Opinion ID: 2632148
Heading Depth: 1
Heading Rank: 6

Heading: Magic Valley failed to seek adequate assurances before repudiating the contract.

Text: In an attempt to justify withholding payment, Magic Valley claims that because Sun Valley did not deliver on contract 9418, Magic Valley was forced to enter into contracts for cover in July of 1995. Magic Valley bolsters this claim by arguing that as early as March 1995 Sun Valley began delivering potatoes to third parties. In such a situation the UCC provides that [w]hen reasonable grounds for insecurity arise with respect to the performance of either party the other may in writing demand adequate assurance of due performance and until he receives such assurance may if commercially reasonable suspend any performance for which he has not already received the agreed return. I.C. § 28-2-609(1). Magic Valley failed to comply with this statute in two respects. First, Magic Valley did not seek assurances until the end of August 1995, but withheld payment from Sun Valley months prior to that. Thus Magic Valley had already began suspending its performance to pay, months prior to seeking assurances that Sun Valley would deliver. Second, at the time Magic Valley was seeking assurances in August, it had already received the potatoes for which payment was owed. The statute allows suspension of performance only for which he has not already received the agreed return.
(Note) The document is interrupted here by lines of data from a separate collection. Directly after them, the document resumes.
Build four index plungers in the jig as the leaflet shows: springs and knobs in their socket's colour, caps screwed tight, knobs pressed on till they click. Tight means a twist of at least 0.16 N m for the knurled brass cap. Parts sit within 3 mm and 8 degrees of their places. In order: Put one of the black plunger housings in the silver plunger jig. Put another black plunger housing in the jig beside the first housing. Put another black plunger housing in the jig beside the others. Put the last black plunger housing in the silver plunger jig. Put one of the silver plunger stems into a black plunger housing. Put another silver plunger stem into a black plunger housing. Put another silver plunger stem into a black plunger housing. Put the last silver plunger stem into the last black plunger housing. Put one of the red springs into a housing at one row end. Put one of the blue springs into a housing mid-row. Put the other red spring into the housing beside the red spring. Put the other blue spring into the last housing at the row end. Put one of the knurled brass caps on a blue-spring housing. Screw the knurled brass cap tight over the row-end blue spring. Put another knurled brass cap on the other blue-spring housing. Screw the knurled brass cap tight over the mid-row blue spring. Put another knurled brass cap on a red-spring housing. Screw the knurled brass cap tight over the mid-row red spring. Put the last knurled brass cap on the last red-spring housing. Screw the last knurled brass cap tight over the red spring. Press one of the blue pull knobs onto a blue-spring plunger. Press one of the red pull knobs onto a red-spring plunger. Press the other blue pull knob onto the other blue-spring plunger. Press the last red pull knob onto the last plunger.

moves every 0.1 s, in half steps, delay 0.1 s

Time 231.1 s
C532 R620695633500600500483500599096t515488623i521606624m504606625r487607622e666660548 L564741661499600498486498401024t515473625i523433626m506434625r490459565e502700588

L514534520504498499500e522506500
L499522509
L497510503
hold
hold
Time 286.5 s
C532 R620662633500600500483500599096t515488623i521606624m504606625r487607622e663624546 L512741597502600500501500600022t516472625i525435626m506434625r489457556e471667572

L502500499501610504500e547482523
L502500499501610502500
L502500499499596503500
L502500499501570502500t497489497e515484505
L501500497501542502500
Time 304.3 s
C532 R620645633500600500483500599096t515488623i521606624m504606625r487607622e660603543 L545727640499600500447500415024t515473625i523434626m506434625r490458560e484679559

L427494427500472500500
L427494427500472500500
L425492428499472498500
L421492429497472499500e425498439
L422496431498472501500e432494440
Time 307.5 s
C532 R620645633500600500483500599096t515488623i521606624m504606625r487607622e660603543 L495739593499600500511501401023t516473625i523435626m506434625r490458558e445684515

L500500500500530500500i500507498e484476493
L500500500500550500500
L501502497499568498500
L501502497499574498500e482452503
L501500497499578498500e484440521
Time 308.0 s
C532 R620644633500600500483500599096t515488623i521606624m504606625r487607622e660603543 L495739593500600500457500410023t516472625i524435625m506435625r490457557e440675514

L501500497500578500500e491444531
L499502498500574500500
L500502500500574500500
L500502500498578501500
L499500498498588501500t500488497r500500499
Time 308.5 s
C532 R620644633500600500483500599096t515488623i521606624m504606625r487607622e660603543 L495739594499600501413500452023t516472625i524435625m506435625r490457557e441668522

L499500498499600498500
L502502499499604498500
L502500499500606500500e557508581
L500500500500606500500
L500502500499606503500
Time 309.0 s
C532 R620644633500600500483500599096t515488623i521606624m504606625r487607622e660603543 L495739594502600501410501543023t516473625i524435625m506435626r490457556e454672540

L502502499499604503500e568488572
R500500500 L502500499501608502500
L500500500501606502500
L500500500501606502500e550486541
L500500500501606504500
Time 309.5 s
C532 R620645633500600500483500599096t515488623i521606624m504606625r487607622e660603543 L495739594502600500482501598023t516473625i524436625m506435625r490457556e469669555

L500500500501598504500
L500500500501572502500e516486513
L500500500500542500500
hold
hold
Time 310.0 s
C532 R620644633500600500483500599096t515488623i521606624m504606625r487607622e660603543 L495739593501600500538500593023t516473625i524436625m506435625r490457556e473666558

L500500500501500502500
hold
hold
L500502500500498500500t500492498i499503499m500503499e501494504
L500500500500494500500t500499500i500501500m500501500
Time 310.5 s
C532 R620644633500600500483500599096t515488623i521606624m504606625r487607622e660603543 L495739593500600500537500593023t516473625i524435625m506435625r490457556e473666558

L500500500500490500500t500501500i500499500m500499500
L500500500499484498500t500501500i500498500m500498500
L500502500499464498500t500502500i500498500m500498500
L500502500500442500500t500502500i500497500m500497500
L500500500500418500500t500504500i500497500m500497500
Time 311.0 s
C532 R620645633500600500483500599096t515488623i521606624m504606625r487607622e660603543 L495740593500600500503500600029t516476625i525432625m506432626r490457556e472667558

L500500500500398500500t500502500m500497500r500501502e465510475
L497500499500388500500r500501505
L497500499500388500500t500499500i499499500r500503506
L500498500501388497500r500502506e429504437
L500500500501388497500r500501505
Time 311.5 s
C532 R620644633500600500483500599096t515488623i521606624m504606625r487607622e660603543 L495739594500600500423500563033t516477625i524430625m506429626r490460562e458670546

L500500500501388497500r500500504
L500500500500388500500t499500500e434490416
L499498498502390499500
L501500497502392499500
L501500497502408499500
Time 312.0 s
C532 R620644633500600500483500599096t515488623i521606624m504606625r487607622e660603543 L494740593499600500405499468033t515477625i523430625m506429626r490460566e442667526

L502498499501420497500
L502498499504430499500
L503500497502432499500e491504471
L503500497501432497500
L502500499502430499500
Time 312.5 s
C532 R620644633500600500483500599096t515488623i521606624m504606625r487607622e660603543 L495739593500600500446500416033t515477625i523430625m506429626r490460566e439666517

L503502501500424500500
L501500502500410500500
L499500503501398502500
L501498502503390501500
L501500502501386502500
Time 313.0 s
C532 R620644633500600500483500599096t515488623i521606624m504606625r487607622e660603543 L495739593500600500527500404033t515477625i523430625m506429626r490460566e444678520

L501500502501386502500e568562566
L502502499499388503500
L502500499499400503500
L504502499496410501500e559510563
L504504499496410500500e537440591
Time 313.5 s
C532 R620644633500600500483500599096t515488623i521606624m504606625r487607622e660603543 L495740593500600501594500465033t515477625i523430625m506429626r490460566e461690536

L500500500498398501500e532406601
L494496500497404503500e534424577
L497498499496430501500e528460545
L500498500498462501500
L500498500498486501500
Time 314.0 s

Thus, because Magic Valley had already received the potatoes under contract 9418 and the previous contracts, it was obligated to pay without regards to Sun Valley's assurances of completion of contract 9418. If Magic Valley was concerned that it was not going to get the potatoes it had contracted for, it should have sought reasonable assurances from Sun Valley in March, when it learned that Sun Valley was shipping to other processors. In conclusion, Magic Valley breached contract 9418 by unreasonably withholding payment to Sun Valley on contract 9418 and previous contracts. Sun Valley did not anticipatorily breach because it had completed the requirements of the previous contracts and had at least through the month of September to compete contract 9418. Magic Valley had no justifiable reason to withhold payment on either of the previous contracts or 9418. Because Magic Valley breached the contract by not paying Sun Valley's invoices, Sun Valley was justified in withholding the remaining potatoes under contract 9418. The district court erred in holding that Sun Valley breached the contract and that Magic Valley was entitled to offset its damages against the amount owed to Sun Valley.